In summary, process mining provides an additional perspective by analyzing mHealth data process dynamics. This method complements existing techniques and can offer clinicians new insights by uncovering sequential data patterns and process states, giving a detailed view of patient journeys and treatment effectiveness. It identifies bottlenecks and inefficiencies in treatment processes, and its ability to be rapidly deployed without extensive parameter tuning makes it valuable for real-time process optimization. Additionally, process mining offers the following advantages:

  1. 1.

    Holistic View of Patient Journeys: Process mining captures the entire treatment process, from initial consultation to follow-up, providing a comprehensive view of patient care pathways that traditional methods might miss.

  2. 2.

    Real-Time Process Monitoring and Optimization: Process mining can be applied in real time to monitor healthcare processes as they occur, allowing for immediate identification and correction of inefficiencies.

  3. 3.

    Powerful Filtering Capabilities: Process mining allows for in-depth data analysis through filtering by timeframe, performance, and trajectory, enabling deeper insights into specific aspects of patient care and treatment processes. This helps uncover detailed trends and patterns that can inform more targeted and effective interventions.

  4. 4.

    Adaptability to Individualized Care: The technique supports the development of personalized treatment strategies by identifying patterns and transitions specific to individual patients, enhancing the efficacy of interventions.

  5. 5.

    Complementary to Other Analytical Methods: When used alongside methods like DSEM and machine learning, process mining enriches the analysis by adding insights into the sequential and process-oriented aspects of health data.

  6. 6.

    Actionable Insights for Continuous Improvement: The ability to continuously monitor and analyze processes supports a culture of continuous improvement, helping healthcare organizations to anticipate and prevent problems before they impact patient care.

This perspective article demonstrated that process mining constitutes a candidate to complement existing data-driven techniques in the analysis of EMA data.
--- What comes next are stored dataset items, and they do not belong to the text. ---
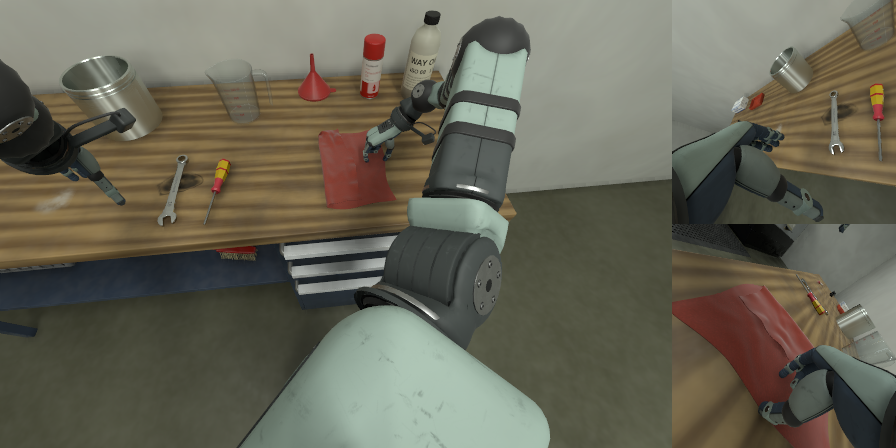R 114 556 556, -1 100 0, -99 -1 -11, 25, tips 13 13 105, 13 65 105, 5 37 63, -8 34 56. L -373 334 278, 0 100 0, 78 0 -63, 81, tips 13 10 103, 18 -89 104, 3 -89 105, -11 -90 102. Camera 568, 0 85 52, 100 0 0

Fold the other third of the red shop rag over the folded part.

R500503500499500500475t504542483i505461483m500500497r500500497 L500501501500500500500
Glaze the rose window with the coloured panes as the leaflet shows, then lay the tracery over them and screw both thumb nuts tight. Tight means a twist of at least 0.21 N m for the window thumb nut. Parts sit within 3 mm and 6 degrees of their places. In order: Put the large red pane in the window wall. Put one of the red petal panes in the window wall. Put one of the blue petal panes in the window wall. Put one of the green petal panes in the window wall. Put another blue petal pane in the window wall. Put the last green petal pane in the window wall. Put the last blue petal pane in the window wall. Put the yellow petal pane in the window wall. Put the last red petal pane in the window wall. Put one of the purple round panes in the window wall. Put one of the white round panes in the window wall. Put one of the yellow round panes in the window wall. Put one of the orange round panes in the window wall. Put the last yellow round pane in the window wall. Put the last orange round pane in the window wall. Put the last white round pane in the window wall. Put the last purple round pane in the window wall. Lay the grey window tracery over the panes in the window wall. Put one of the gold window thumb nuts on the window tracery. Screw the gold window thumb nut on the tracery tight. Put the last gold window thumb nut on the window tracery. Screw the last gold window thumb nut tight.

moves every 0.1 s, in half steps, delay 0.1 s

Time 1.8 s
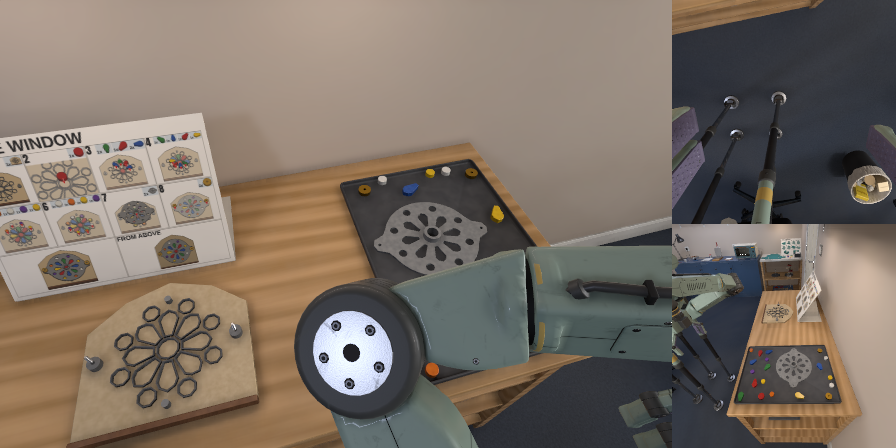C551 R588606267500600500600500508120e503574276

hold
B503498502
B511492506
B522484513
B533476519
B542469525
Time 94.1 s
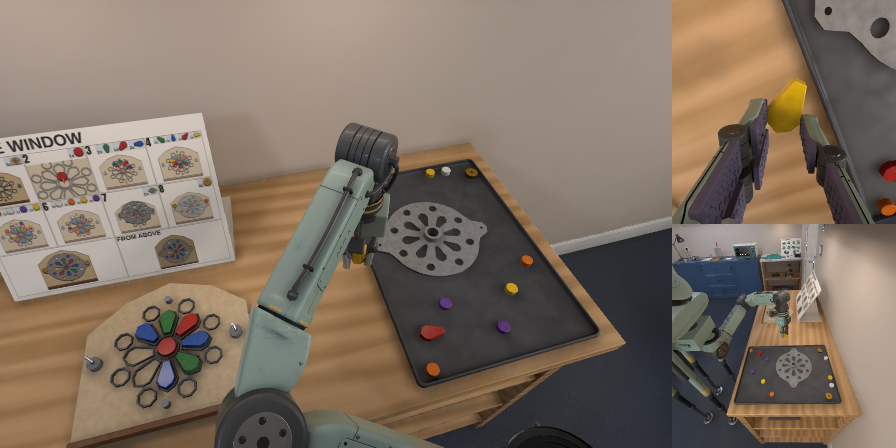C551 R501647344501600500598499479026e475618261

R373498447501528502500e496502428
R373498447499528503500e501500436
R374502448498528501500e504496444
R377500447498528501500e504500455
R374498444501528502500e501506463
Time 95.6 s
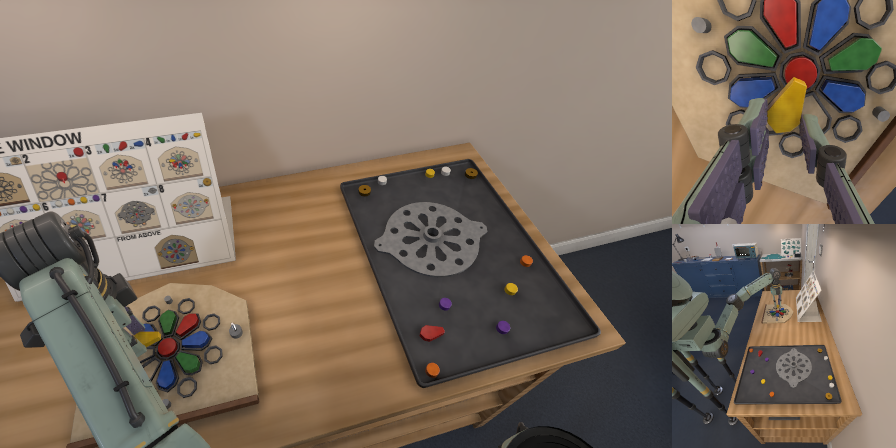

Using TrackYourTinnitus as an example, we found differences in the average number of ratings with perceived tinnitus (26.55) and without tinnitus (6.51), as shown in Fig. 4a. Figure 4b illustrates the time differences in completing these assessments. Clinicians can use this data to evaluate if individuals match the averages or deviate, providing new insights. These findings can also be integrated as features in other data-driven techniques such as machine learning models. Overall, Figs. 3 and 4a, b highlight numerous transitions between perceived tinnitus (1) and unperceived tinnitus (0), offering a more detailed perspective. Whereas Figs. 5, 6, 7, and 8 illustrate the application of various analysis capabilities offered by process mining.

Process mining rapidly extracts insights from (large) datasets without extensive parameter adjustments or long processing times17. This capability offers new ways to gain insights, especially in the context of mHealth and broader health data. It provides an important additional approach to analyzing PROM and EMA data with direct clinical implications and utility.